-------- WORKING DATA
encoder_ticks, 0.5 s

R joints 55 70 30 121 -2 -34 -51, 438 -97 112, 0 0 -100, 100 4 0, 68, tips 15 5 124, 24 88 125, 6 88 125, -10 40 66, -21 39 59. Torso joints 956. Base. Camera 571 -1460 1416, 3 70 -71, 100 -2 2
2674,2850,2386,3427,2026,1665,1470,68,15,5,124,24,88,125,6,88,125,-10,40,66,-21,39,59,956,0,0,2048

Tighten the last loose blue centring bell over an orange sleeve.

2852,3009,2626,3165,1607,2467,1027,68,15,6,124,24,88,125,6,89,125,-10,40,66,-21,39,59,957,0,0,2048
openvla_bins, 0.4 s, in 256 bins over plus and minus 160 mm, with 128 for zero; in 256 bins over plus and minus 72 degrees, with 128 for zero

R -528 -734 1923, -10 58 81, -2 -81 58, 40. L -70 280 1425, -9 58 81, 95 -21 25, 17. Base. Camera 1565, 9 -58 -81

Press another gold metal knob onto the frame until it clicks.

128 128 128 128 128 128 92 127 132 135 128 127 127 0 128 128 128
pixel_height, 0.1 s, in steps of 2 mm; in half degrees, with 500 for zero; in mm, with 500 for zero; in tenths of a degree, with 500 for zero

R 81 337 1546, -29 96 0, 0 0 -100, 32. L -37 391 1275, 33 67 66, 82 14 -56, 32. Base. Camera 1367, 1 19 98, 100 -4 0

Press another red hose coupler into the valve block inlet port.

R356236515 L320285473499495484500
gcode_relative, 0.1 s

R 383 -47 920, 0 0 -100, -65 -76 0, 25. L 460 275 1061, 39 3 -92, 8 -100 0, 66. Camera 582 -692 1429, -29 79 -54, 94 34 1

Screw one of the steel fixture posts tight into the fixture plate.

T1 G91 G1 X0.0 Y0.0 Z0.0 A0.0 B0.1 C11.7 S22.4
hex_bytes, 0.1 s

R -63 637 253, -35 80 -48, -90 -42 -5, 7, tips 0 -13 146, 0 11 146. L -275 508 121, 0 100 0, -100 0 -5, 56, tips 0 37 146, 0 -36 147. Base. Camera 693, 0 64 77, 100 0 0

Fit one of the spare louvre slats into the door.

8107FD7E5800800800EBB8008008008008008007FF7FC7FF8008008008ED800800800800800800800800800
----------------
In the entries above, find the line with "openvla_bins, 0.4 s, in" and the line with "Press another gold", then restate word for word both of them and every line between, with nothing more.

openvla_bins, 0.4 s, in 256 bins over plus and minus 160 mm, with 128 for zero; in 256 bins over plus and minus 72 degrees, with 128 for zero

R -528 -734 1923, -10 58 81, -2 -81 58, 40. L -70 280 1425, -9 58 81, 95 -21 25, 17. Base. Camera 1565, 9 -58 -81

Press another gold metal knob onto the frame until it clicks.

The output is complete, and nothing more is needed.